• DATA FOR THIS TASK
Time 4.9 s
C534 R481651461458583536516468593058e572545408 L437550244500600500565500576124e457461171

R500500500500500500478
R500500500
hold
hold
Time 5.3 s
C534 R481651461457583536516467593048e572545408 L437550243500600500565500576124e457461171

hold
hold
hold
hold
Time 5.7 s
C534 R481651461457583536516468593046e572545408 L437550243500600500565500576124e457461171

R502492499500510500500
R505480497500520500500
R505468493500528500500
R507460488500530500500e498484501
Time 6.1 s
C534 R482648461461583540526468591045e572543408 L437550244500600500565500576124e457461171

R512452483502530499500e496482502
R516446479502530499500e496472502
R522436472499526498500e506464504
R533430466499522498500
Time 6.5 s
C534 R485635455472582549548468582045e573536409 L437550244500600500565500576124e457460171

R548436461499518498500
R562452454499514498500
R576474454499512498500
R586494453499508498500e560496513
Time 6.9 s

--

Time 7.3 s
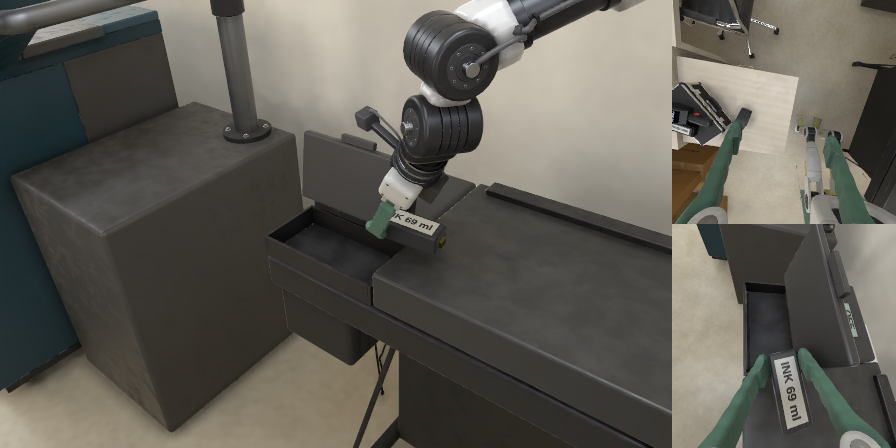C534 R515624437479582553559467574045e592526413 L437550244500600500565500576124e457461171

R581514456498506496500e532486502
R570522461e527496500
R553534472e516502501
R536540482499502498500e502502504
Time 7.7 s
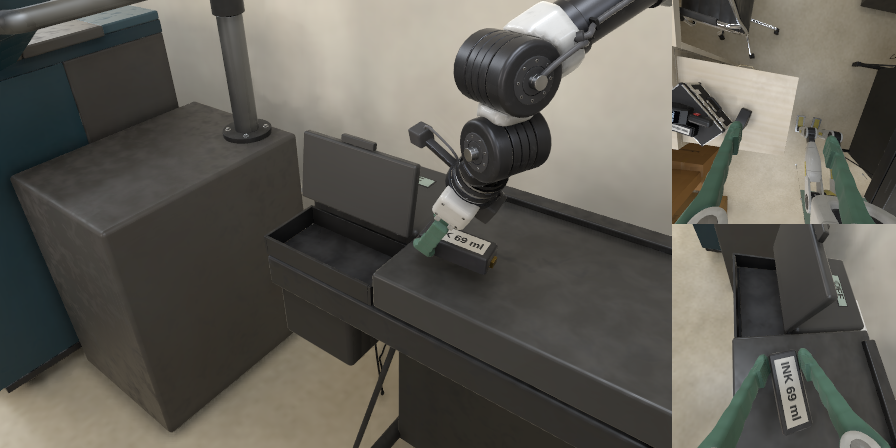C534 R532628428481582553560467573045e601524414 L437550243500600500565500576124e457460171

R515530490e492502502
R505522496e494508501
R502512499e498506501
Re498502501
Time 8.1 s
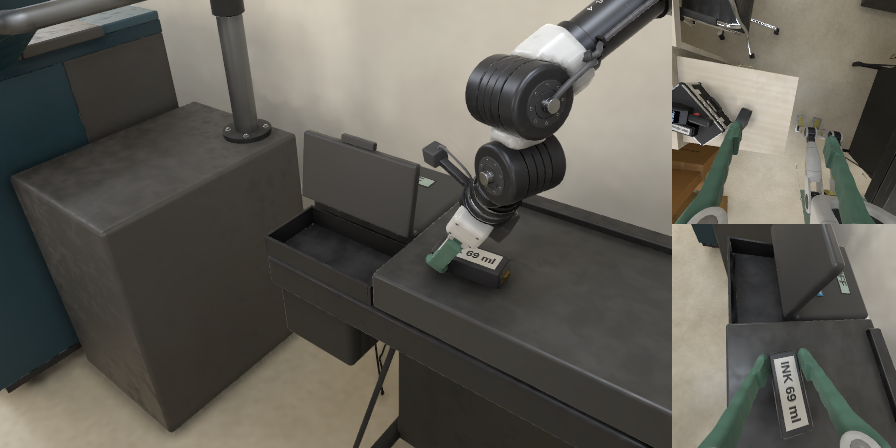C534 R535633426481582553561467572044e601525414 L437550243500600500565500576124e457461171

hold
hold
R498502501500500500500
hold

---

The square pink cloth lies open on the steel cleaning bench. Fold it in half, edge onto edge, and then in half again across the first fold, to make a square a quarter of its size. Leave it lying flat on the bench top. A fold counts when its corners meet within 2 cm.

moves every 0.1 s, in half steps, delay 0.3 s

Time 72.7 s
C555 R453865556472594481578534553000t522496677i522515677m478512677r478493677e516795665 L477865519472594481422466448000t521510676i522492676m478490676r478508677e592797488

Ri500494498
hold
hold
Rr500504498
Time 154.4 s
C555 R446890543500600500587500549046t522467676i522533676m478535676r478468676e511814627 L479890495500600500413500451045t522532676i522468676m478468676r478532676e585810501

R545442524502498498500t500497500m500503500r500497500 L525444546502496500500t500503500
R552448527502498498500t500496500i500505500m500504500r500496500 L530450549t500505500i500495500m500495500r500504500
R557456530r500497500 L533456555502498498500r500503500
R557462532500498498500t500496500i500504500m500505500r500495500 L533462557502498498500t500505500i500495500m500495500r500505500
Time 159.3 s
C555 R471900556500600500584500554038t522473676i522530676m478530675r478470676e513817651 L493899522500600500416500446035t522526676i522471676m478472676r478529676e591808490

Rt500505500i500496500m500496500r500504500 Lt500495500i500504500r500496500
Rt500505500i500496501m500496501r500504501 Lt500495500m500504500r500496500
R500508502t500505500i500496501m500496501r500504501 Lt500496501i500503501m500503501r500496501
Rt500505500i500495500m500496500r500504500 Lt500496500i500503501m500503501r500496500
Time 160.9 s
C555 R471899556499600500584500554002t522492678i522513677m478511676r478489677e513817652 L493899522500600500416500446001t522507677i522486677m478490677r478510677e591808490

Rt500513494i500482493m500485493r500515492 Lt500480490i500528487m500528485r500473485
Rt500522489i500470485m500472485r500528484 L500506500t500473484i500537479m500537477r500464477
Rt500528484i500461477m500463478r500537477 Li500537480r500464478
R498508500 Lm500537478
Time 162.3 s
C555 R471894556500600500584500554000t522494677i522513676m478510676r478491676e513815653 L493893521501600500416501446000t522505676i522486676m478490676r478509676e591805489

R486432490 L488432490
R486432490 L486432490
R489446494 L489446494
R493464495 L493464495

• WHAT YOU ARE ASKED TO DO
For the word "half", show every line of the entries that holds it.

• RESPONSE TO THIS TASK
The square pink cloth lies open on the steel cleaning bench. Fold it in half, edge onto edge, and then in half again across the first fold, to make a square a quarter of its size. Leave it lying flat on the bench top. A fold counts when its corners meet within 2 cm.
moves every 0.1 s, in half steps, delay 0.3 s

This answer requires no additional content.